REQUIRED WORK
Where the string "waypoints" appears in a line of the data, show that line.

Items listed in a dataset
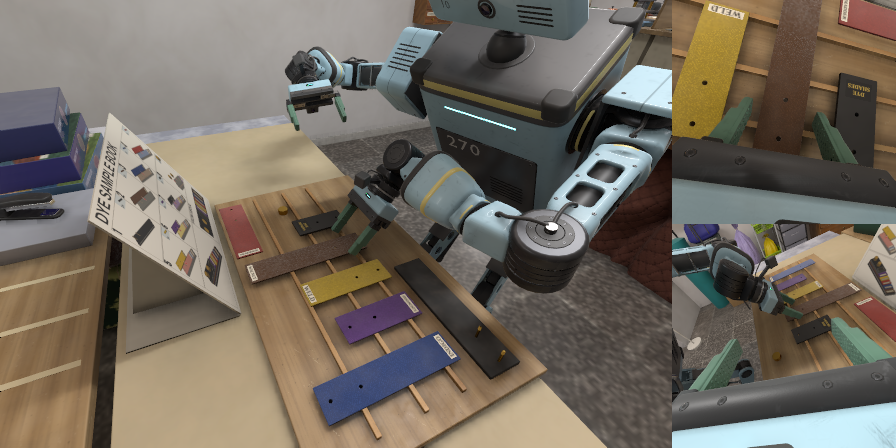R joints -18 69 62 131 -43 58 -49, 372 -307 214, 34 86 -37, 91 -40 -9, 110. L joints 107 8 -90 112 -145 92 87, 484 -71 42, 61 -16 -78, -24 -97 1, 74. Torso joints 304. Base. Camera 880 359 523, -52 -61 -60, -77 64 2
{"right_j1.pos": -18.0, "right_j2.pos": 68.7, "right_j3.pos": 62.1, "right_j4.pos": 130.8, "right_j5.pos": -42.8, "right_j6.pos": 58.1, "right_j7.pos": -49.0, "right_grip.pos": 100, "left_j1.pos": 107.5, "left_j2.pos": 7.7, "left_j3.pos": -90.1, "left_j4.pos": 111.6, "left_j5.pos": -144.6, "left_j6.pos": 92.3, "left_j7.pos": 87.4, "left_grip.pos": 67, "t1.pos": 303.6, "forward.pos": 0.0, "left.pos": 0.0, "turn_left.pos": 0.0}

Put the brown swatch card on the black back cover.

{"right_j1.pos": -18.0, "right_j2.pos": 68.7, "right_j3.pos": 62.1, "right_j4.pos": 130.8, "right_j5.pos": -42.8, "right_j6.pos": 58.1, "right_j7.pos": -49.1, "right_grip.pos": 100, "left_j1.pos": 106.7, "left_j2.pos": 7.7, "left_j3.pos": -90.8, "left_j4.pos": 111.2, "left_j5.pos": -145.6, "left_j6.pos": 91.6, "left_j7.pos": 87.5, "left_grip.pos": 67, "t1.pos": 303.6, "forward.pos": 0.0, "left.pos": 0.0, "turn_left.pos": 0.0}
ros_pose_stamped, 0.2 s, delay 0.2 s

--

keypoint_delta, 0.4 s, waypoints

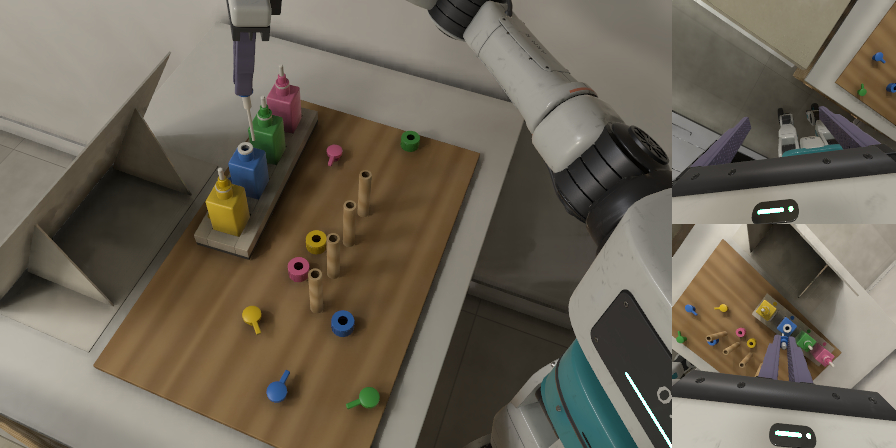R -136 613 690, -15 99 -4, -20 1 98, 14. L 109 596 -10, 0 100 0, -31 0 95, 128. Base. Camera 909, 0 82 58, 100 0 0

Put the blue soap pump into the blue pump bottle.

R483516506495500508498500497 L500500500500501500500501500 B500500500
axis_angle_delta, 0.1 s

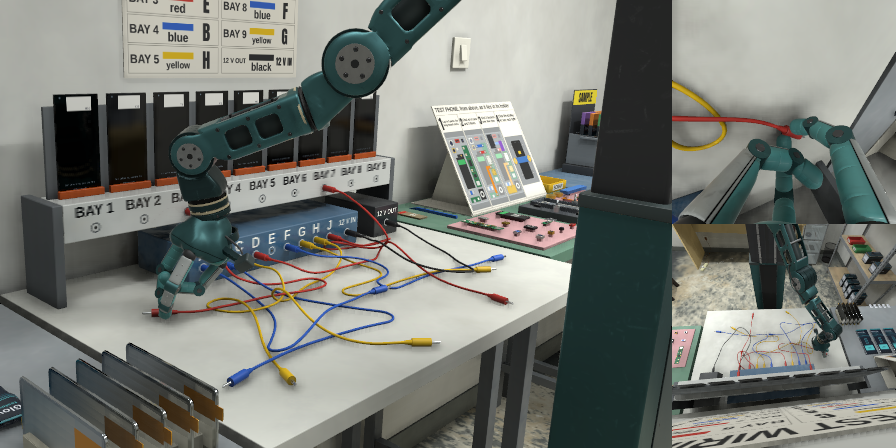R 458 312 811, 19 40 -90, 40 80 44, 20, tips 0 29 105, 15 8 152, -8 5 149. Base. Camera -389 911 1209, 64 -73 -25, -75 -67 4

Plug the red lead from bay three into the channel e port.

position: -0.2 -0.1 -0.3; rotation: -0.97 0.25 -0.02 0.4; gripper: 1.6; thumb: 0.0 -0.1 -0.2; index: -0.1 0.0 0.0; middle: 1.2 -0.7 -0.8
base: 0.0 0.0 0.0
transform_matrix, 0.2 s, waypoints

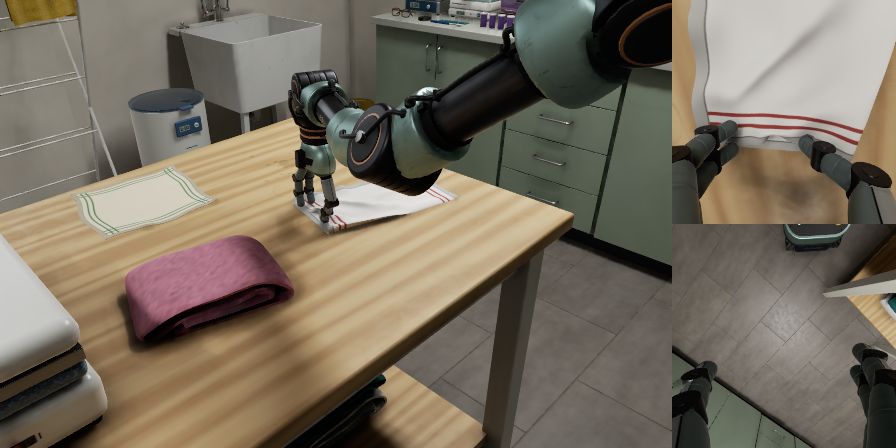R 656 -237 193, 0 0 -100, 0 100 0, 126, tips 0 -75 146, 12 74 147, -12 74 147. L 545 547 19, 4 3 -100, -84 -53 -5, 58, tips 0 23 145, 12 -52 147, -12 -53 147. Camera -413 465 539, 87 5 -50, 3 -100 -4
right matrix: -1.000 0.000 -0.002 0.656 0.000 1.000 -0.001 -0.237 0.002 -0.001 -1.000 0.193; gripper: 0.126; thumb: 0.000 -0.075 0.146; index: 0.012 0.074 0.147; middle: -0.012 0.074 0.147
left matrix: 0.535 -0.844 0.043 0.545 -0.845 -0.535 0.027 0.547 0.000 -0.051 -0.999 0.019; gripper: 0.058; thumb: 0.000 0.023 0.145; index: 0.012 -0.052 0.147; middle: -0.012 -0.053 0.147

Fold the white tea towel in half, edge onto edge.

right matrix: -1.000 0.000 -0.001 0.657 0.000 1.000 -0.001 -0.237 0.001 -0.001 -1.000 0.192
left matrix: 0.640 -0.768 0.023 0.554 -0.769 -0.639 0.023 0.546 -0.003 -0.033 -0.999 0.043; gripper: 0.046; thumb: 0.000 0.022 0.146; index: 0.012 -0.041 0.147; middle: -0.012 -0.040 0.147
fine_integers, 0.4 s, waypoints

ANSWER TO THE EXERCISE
keypoint_delta, 0.4 s, waypoints
transform_matrix, 0.2 s, waypoints
fine_integers, 0.4 s, waypoints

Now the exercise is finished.